Embedded professionalism and a deep talent pool are defining factors in the local restaurant landscape, too, which grew with daring leaps this past year. Chicago-based operators Tony Hu, who brought his Lao Sze Chuan Chinese restaurant to the Palms, and the Sandoval brothers, who brought Mercadito’s innovative Mexican fare to the Red Rock Resort, successfully planted proven concepts in off-Strip Las Vegas casinos. Husband-and-wife team Kim Canteenwalla and Elizabeth Blau opened their second neighborhood restaurant with the upscale tavern Made L.V. in the burgeoning Tivoli Village retail district and planned a third for the nearby Downtown Summerlin complex. The legendary Wolfgang Puck is opening his first Las Vegas neighborhood restaurant there, too.

Even downtown, the original Las Vegas has turned to food and beverage to boost its long-simmering, suddenly sparked comeback. Chef Kerry Simon, a vital local presence since he helped open Prime steakhouse at Bellagio, was the first big-time chef to jump on the downtown Vegas comeback wagon, opening the hip, small plate-oriented Carson Kitchen at the renovated John E. Carson hotel building in partnership with the redevelopment collective Downtown Project.
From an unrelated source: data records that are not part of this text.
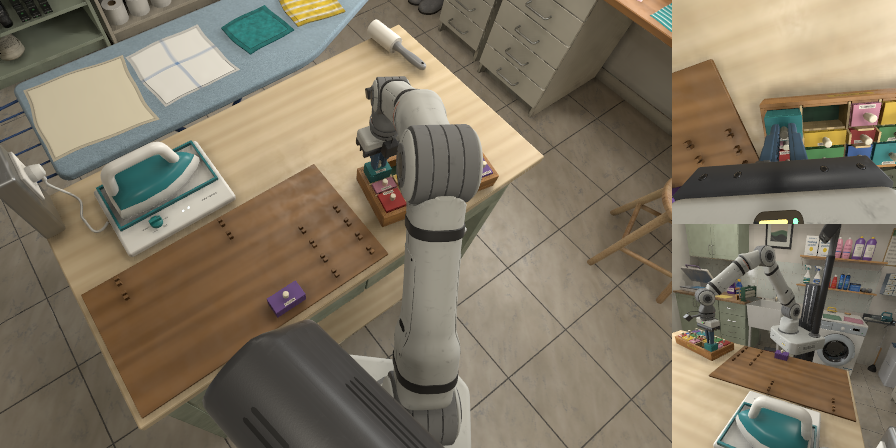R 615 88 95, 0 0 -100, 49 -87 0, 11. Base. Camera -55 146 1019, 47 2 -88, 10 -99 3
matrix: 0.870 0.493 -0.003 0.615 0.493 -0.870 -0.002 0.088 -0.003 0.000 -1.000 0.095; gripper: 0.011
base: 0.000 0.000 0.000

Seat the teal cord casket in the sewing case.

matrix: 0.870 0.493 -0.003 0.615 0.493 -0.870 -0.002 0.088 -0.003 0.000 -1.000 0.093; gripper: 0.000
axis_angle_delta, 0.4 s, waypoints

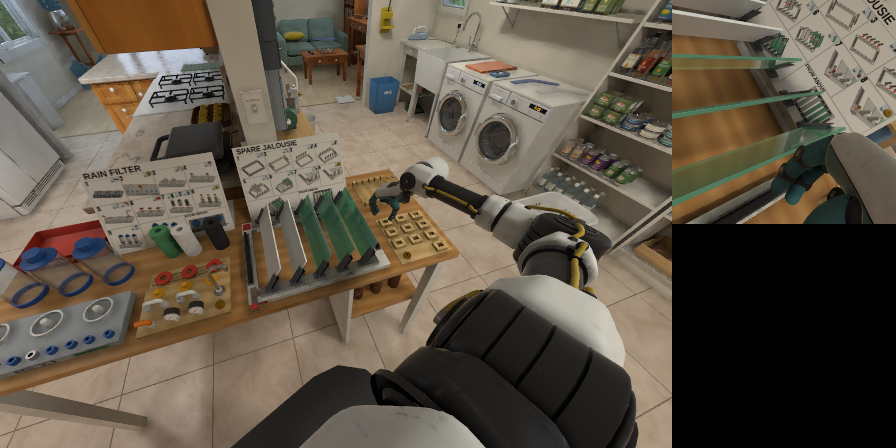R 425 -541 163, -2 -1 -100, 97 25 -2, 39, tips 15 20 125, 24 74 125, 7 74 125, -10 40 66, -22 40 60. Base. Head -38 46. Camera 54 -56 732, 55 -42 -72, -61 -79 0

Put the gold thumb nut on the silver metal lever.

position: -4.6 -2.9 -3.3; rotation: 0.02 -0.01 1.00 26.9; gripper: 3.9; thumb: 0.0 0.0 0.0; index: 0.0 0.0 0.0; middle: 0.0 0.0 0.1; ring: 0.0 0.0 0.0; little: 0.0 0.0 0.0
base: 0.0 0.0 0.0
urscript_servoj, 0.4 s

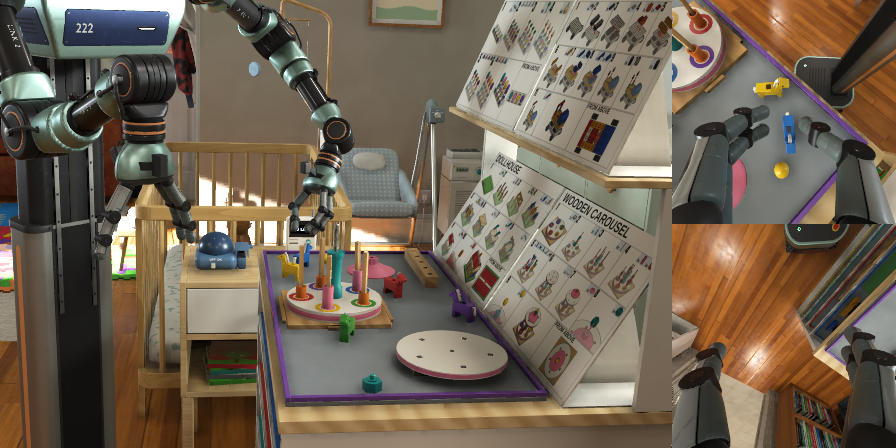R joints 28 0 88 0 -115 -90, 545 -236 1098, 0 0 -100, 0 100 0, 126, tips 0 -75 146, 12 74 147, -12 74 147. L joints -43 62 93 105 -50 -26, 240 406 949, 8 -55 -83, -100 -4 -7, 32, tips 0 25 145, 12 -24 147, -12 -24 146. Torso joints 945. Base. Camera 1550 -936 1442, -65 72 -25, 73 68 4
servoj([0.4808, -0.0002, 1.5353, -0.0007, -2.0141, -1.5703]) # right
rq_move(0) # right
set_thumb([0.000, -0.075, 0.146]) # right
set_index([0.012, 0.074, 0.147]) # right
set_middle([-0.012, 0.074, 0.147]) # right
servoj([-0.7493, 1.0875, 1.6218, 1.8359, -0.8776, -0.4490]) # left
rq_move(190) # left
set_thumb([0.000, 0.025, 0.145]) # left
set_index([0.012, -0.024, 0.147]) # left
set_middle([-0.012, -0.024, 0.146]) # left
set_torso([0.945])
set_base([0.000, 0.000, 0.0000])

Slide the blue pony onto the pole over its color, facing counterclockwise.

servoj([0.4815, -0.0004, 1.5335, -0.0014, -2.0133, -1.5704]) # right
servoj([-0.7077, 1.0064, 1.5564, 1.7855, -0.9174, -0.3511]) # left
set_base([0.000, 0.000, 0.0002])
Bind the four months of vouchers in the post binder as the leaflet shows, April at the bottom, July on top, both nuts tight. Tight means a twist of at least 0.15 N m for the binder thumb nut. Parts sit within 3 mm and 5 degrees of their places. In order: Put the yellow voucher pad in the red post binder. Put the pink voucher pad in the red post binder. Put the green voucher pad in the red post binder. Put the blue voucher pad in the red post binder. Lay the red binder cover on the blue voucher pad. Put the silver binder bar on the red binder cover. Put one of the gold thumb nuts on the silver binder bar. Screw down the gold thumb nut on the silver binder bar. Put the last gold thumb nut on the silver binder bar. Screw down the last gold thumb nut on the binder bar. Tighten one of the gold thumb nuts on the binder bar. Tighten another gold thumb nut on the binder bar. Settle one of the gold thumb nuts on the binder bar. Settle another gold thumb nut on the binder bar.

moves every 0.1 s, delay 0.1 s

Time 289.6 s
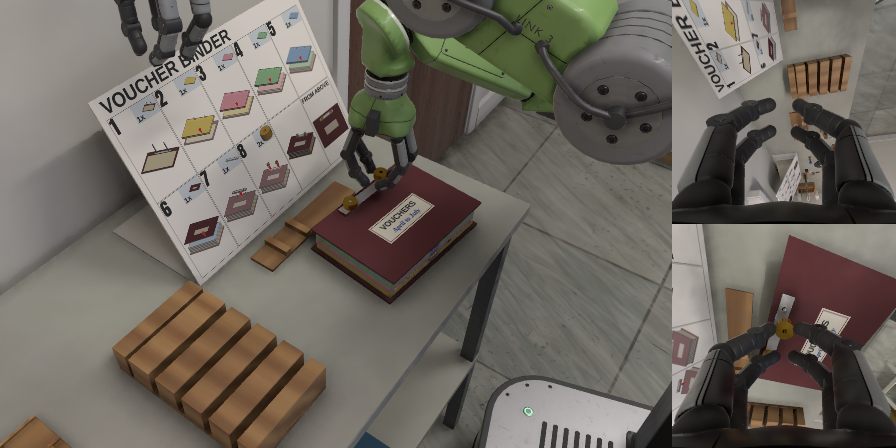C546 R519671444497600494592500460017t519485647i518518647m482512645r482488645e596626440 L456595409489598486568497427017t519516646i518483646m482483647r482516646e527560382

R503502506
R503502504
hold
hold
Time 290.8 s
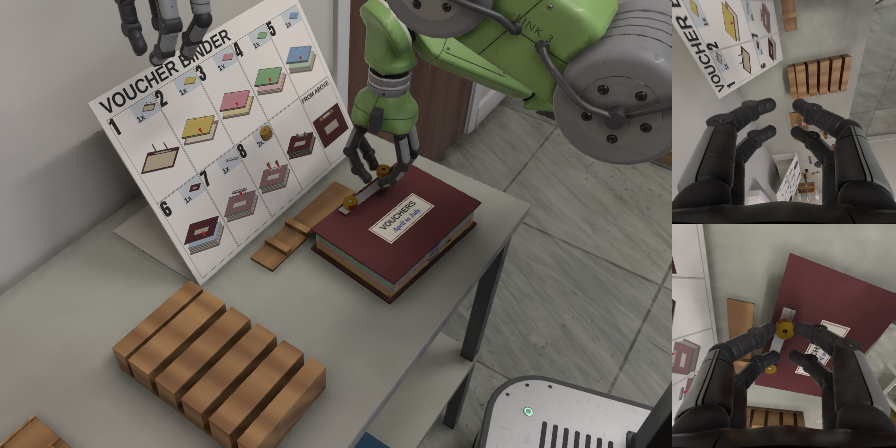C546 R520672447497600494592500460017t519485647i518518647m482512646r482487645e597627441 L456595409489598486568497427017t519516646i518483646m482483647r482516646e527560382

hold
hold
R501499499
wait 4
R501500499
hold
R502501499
Even though Chef Simon is locked in a brutal battle against Multiple System Atrophy, Carson Kitchen has become one of the most beloved new restaurants in the city.

Perhaps the best example of how big a factor dining is in today’s Sin City is happening at the northern tip of the Strip, where the former Sahara casino—an icon of Vegas in the ’50s and ’60s—has been transformed into a fresh, stylized resort where restaurants are without question the chief draw.
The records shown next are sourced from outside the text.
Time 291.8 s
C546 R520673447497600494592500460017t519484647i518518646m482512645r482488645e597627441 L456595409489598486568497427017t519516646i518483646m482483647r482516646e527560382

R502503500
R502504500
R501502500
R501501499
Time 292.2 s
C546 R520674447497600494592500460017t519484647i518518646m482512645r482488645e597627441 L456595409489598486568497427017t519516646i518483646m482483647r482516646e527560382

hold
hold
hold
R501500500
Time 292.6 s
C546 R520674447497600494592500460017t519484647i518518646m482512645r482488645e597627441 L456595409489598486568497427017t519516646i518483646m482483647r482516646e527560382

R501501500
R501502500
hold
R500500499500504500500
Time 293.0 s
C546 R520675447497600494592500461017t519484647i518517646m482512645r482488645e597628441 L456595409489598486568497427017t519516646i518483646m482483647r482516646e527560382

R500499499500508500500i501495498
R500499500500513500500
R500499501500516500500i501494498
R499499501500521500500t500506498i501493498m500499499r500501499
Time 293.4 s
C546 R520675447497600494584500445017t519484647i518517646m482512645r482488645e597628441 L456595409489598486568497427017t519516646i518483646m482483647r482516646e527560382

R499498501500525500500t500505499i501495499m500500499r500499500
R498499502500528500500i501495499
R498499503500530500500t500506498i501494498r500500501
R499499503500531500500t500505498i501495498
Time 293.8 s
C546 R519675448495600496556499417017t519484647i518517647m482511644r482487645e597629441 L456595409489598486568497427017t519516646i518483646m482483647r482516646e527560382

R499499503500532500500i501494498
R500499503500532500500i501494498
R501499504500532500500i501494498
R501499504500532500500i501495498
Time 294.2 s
SLS Las Vegas opened right before Labor Day, a flagship hotel in the portfolio of Los Angeles-based SBE’s popular hotel and restaurant brands. It has a smaller casino, by Vegas Strip standards, plenty of rooms, and a handful of nightclubs. It also has eight restaurants, seven of which are new-to-Vegas concepts and six of which are proven successes in other cities. Iconic chef José Andrés is the resort’s culinary director, and all of the restaurants are operated by SBE. With the exception of the buffet and Andrés’ Bazaar Meat—which attempts to redefine the big Vegas steakhouse experience—the restaurants of SLS each have fewer than 200 seats and a collective check average under $40.

“I don’t want to sound over-confident, but in some ways we are helping to evolve restaurant programs in Las Vegas,” says SLS vice president of restaurant operations Matt Erickson. “We are bringing brands from other markets that look completely different from each other, rather than having a homogenized design within the resort.”

That design approach also maximizes efficiencies, such as a connected, shareable back of house for sushi spot Katsuya, Mediterranean restaurant Cleo, and the 800° Degrees pizzeria, and a similar prep and dishwasher space for the in-room dining kitchen, the noodle bar, and the breakfast-oriented Griddle Café. SLS also is likely the first Strip casino to actively market its restaurants to local Las Vegans.

It’s been an interesting transition for people in the Vegas market to wrap their heads around, but we’re working with a different business model where the restaurant can be the primary force of awareness,” Erickson says.